Gold and platinum higher in Tokyo market

19 Aug, 2008

Gold rallied nearly 2 percent to above $800 an ounce on Monday as the dollar slipped from highs against the euro and oil prices rose, fuelling active short-covering after heavy sell-offs last week. Silver jumped more than 4 percent, and platinum and palladium rallied nearly 5 precent also on technical buy-backs, after heavy sell offs last week hammered them down to multi-month lows.
Precious metals prices were mainly up due to technical short-covering, but many investors were careful about buying too actively amid concerns over a slower economy and a strengthening dollar, traders said. "Gold rebounded mainly on technical short-covering," said Shuji Sugata, manager at Mitsubishi Corp Futures and Securities Ltd in Tokyo.

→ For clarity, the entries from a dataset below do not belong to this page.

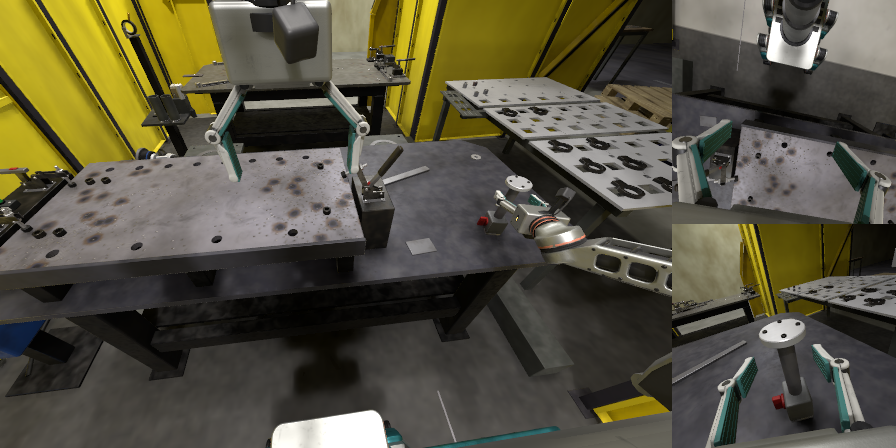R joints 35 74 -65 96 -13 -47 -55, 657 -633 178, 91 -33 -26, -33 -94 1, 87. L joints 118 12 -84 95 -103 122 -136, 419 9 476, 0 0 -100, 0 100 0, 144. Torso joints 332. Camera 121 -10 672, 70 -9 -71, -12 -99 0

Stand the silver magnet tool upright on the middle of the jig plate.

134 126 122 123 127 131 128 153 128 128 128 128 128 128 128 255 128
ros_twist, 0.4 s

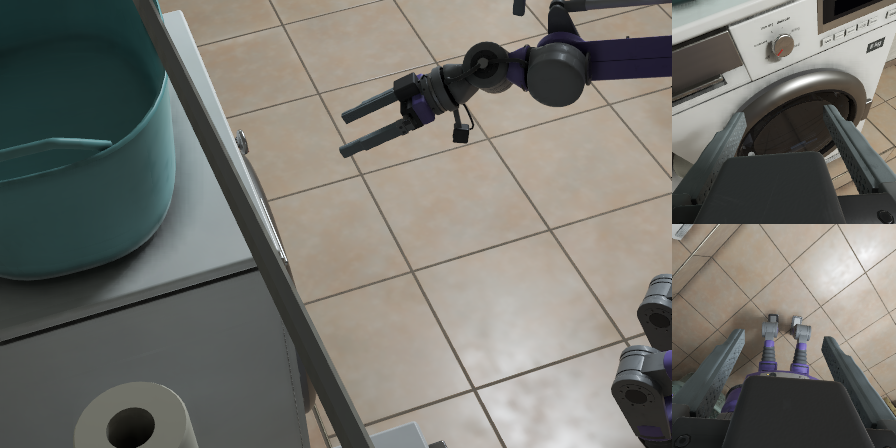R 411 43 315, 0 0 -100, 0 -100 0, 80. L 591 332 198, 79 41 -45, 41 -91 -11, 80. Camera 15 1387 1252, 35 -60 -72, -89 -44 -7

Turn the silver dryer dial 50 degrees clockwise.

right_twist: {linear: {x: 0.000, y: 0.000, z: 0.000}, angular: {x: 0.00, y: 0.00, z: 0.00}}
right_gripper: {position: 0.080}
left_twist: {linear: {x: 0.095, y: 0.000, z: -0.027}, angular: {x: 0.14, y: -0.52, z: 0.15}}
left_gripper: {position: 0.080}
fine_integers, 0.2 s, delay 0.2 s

"Gold and other metals have recovered a bit, but it's still early to say they will recover continuously. Gold and oil prices are still in a downward trend," Sugata said. As of 0640 GMT, spot gold was trading at $800.25/801.75 an ounce, up 1.6 percent from $787.65/789.25 late on Friday in New York. It touched an interday high of $801.55.
COMEX gold futures rallied on Monday after falling nearly 3 percent in New York on Friday. The most active December contract traded $13.1 higher at $805.20, up 1.7 percent from the New York settlement.

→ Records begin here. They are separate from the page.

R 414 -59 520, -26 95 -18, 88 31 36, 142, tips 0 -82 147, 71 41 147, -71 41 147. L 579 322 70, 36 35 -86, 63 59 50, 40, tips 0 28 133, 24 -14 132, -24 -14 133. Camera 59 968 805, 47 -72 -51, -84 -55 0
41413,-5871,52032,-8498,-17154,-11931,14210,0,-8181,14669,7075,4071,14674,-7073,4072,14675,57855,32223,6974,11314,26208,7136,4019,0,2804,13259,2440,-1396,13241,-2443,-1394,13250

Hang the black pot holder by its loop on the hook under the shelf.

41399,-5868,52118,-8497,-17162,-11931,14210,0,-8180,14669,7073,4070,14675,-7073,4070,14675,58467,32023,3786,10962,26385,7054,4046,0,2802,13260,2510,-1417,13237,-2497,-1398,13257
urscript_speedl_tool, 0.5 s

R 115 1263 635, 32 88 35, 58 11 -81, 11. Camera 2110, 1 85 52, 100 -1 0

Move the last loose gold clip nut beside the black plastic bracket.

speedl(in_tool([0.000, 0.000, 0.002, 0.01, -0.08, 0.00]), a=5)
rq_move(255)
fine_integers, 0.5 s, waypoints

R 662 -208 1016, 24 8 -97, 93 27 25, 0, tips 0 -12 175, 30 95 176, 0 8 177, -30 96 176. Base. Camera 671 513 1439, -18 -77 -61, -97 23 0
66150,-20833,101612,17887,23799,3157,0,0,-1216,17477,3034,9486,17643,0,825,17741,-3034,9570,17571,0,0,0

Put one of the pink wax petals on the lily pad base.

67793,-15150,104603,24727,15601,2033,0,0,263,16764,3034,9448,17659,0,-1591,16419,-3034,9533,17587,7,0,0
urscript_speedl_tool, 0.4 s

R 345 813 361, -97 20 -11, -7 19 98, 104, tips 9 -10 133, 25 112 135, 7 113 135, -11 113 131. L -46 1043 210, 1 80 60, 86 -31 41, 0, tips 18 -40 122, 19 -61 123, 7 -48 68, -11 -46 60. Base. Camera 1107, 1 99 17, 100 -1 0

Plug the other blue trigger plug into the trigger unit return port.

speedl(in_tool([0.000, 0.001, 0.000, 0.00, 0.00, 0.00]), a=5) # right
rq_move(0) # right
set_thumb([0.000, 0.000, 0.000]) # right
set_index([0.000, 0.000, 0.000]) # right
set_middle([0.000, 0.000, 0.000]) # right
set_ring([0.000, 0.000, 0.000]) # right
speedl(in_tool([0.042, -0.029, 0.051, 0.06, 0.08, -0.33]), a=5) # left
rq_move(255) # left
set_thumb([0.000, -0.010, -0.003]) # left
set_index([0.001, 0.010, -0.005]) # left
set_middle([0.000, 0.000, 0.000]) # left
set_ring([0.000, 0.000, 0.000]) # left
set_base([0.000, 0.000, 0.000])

In Japan, the benchmark June 2009 contract on the Tokyo Commodity Exchange was trading at 2,850 yen per gram, up 37 yen or 1.3 percent from Friday. A recovery in oil prices and the dollar's slight falls from highs encouraged active short-covering in precious metals, but traders were nervous about buying too strongly due to the US currency's underlying bullishness against the euro.
"Gold and precious metals have been oversold and the pace of falls was clearly too rapid. Gold is gaining some support with end-users also showing demand on price dips," said Hiroyuki Kikukawa, an analyst at IDO Securities.

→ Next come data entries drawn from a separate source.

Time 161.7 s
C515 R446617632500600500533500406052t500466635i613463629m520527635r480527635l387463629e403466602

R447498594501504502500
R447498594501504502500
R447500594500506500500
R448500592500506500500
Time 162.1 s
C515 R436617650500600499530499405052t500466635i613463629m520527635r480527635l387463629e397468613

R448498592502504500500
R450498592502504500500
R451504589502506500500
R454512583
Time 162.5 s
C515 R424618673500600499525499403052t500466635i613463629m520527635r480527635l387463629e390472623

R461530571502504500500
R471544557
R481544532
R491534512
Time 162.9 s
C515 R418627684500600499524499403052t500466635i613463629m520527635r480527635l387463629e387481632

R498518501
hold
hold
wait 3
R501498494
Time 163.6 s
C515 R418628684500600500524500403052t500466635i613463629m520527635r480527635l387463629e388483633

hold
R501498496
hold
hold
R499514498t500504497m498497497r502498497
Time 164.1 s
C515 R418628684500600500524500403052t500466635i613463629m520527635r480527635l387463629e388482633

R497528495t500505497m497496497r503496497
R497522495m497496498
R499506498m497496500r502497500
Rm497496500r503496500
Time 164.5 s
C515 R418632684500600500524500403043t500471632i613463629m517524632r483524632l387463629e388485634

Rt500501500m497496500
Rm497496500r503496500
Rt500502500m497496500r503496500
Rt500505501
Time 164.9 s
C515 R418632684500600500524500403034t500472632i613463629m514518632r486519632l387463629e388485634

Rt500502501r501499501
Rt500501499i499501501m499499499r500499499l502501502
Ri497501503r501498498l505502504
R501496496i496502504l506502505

Spot gold dropped to as low $773.90 on Friday, the lowest since November 20. The spot price dropped about 10 percent last week. "Active sell-offs may slow, but a rapid recovery is also not expected as there is plenty of selling interest if gold rises back to around $850," Kikukawa said.
Oil rose over $1 to above $115 a barrel as investors eyed a potential supply threat from Tropical storm Fay to oil and gas production in the Gulf of Mexico. US light crude for September delivery was up $1.28 at $115.05 a barrel. The contract settled down $1.24 at $113.77 a barrel on Friday, after dipping to $111.34, the lowest level since May 2.
The dollar hit a six-month high against the euro on Monday then slipped as oil prices rebounded, but worries about the euro zone economy stalling kept its losses limited.
Silver jumped more than 4 percent on Monday, advancing in line with gold on short-covering following heavy sales last week. Silver was at $13.24/13.30 an ounce compared with $12.74/12.84 in late Friday New York trade. It hit an intraday high of $13.29. Platinum was trading at $1,425.50/1,445.50 an ounce, up 4.7 percent from $1,365.00/1,385.00 in New York. Palladium jumped to $289/297 an ounce from $281/289 on Friday.